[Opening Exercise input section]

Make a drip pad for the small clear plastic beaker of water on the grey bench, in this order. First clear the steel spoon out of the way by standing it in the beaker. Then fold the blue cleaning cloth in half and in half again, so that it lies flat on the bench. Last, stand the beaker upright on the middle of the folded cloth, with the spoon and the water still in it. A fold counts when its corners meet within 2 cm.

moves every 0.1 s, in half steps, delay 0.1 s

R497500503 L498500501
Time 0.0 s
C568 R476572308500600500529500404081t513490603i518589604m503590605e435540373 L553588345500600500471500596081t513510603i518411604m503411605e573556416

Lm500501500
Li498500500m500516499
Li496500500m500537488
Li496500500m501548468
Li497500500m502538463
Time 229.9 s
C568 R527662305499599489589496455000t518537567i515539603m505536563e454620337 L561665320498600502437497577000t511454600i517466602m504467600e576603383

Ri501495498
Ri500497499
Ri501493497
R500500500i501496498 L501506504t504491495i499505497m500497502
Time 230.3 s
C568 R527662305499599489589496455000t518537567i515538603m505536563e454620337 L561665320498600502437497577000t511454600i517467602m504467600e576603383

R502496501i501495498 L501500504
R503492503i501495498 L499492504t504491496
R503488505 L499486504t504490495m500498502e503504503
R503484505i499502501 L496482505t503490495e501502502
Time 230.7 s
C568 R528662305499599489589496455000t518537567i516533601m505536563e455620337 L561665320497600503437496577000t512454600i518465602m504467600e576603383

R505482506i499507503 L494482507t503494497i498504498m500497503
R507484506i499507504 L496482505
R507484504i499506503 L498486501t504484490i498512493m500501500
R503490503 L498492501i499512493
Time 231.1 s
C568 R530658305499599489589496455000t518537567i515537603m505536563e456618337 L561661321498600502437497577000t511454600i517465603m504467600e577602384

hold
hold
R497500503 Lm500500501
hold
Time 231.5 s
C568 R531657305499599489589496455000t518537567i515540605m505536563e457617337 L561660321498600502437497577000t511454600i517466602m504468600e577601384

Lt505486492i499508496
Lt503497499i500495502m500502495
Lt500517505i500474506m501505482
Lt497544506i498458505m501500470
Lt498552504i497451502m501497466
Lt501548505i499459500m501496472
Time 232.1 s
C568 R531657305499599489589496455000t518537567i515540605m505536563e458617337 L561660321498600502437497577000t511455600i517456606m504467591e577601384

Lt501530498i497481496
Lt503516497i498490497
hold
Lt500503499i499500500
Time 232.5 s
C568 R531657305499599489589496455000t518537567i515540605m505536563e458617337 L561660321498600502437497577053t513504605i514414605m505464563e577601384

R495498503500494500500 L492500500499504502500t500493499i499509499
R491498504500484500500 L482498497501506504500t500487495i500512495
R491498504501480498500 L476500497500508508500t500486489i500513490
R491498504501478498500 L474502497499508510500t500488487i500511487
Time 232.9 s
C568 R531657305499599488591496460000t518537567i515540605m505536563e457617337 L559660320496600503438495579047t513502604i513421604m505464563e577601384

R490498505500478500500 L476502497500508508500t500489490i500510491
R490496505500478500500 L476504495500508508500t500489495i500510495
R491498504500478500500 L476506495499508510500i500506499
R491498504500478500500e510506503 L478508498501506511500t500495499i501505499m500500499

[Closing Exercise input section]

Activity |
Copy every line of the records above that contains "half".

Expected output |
Make a drip pad for the small clear plastic beaker of water on the grey bench, in this order. First clear the steel spoon out of the way by standing it in the beaker. Then fold the blue cleaning cloth in half and in half again, so that it lies flat on the bench. Last, stand the beaker upright on the middle of the folded cloth, with the spoon and the water still in it. A fold counts when its corners meet within 2 cm.
moves every 0.1 s, in half steps, delay 0.1 s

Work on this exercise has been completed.